The publishers of the scorching commentary site Annoy.com say they can keep raising eyebrows without fear of prosecution under a federal court ruling today.
A panel of three U.S. District court judges in San Francisco narrowly tailored a little-known provision of the Communications Decency Act that made it a crime, punishable by a fine and up to two years in prison, to transmit "indecent" material "with intent to annoy."
The federal panel did not throw out the statute as unconstitutional, but in a split decision, the judges said the statute applied only to "obscene" speech, which is not protected by the First Amendment.
Annoy.com's controversial opinion pieces and electronic postcards often contain profanity and sexually explicit content and are intended to make people angry or uncomfortable. In January 1997,
Annoy.com's parent company, ApolloMedia Corporation, filed a lawsuit against the government challenging the provision.

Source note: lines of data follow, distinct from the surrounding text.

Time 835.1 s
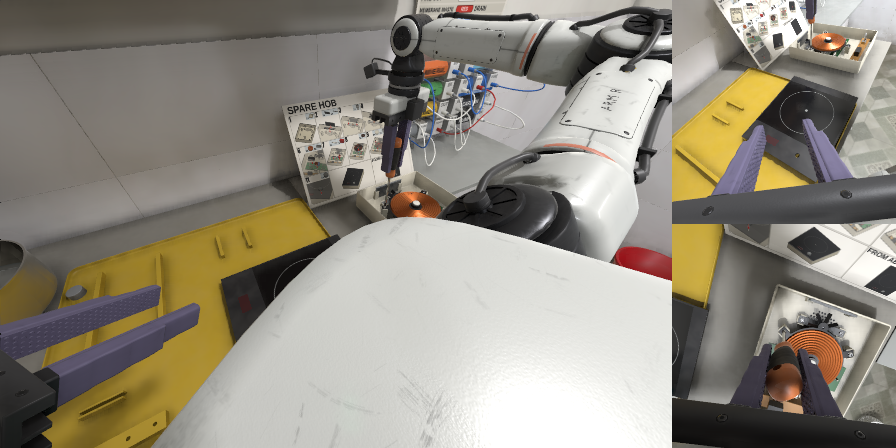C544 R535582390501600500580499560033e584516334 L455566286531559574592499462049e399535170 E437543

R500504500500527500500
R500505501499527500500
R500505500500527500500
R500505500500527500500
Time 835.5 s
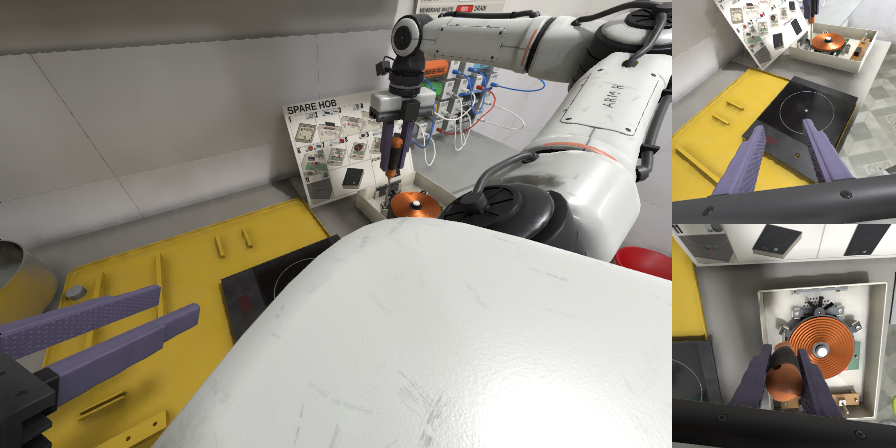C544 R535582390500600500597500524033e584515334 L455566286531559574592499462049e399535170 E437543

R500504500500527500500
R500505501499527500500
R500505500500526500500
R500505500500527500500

Now sites like Annoy.com are free to speak "indecently" on the Net in an effort to irk people, but obscenity could get them in trouble.
Under the so-called Miller Test, material is "obscene" if it meets a three-tier test: "the average person, applying contemporary community standards, would find that the work, taken as a whole, appeals to the prurient interest"; "if the work depicts or describes, in a patently offensive way, sexual conduct specifically defined by the applicable state law"; and "if the work, taken as a whole, lacks serious literary, artistic,
political, or scientific value."
Last June, the Supreme Court overturned two provisions in the CDA that made it a felony to transmit or display indecent material to anyone under the age of 18. Opponents of laws such as the CDA say the term "indecent" could apply to an array of online content about topics including art,
medicine, safe sex, or gay rights.
"In a nutshell, we achieved our objective on a couple of levels--it is constitutional to use the Net to transmit material that is indecent with an intent to annoy," said Clinton Fein, president of ApolloMedia.
"We can put up the most vulgar, rude, disgusting stuff up on Annoy.com, but it's politically and socially redeeming, so it can't be [deemed] obscene," he added. "I have mixed feelings, though, because I would have preferred to see them strike down the law. I don't think the courts should rewrite the law where Congress failed."
ApolloMedia has not decided if it will challenge the ruling.